An interesting tension emerged around European AI initiatives. Ricardo Rei’s involvement with both EuroLLM and OpenEuroLLM projects raises questions about whether we’re seeing genuine European AI leadership or simply replicating the centralization patterns we’ve criticized in U.S. models.

The recent loss of U.S. federal funding for Mozilla’s Common Voice project, despite its crucial role in speech diversity, highlighted the fragility of open, public-good AI data initiatives.

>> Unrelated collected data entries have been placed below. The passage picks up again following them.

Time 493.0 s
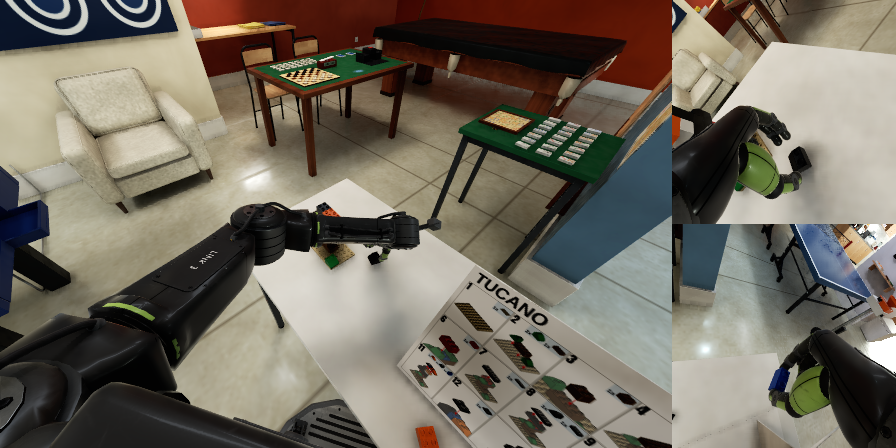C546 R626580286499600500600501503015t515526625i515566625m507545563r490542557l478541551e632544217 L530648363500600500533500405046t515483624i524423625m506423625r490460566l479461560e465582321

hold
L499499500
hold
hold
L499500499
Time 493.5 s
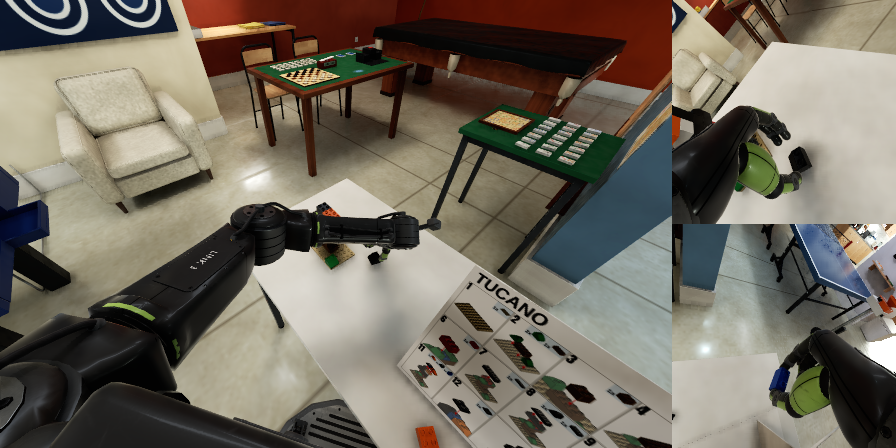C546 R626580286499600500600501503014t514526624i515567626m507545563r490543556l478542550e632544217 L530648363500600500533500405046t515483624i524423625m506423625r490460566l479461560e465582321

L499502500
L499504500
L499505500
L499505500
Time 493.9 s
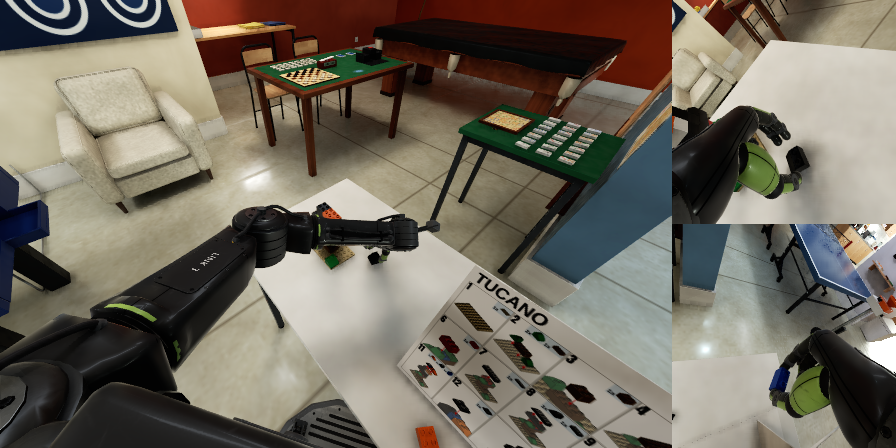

Contest Winners and Innovation

The TAUS innovation contest showcased practical applications of multilingual AI:

Winner: Ziyi (Ian) Zhang from Zoetis presented Project Babel Fish, addressing a unique challenge in veterinary clinical consultation reports filled with shorthand, typos, brand names, and local vet terminology. Their low-touch terminology list approach—curated, scalable datasets helping AI achieve contextually appropriate translations—demonstrates practical innovation in specialized domains.

Runner-up: Bruno Bitter’s Blackbird platform impressed with its real-time demonstration of repurposing raw content into multilingual, multimodal assets using tools like Fireflies, Airtable, and RAG-based glossary injection.

Moving Forward: Infrastructure Over Translation

Julie Belião’s closing observation was particularly insightful: if agents become our primary content interface, access remains the goal, but the path now runs through infrastructure, training data, and architecture rather than traditional translation workflows.